Wir protestieren entschieden gegen diesen erneuten Fall eines Berufsverbots, mit dem eine lang überwunden geglaubte Repressionsmaßnahme wieder belebt wird. Durch das an Michael Csaszkóczy statuierte Exempel sollen andere linke AktivistInnen vor die alternativlose Wahl zwischen politischem Engagement und angestrebter Berufsausübung gestellt werden. Die Reanimation dieser Maulkorbpraxis muss im Rahmen der allgemeinen Verschärfung staatlicher Repression gesehen werden, die insbesondere in den „Anti-Terror-Gesetzen“ seit dem 11. September 2001 zum Ausdruck kommt.

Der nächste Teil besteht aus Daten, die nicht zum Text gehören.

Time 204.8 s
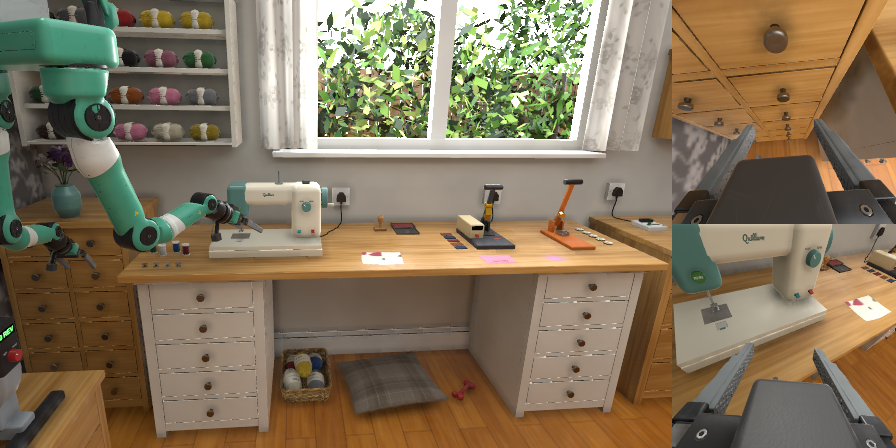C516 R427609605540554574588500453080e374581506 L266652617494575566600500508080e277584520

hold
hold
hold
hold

Wir werden nicht zulassen, dass Menschen, die für emanzipatorische Ziele kämpfen, durch den drohenden Entzug ihrer Existenzgrundlage an der Umsetzung ihrer politischen Ideen gehindert werden.

Gegen die Wiedereinführung der Berufsverbotspraxis!
Alle Formen staatlicher Repression bekämpfen!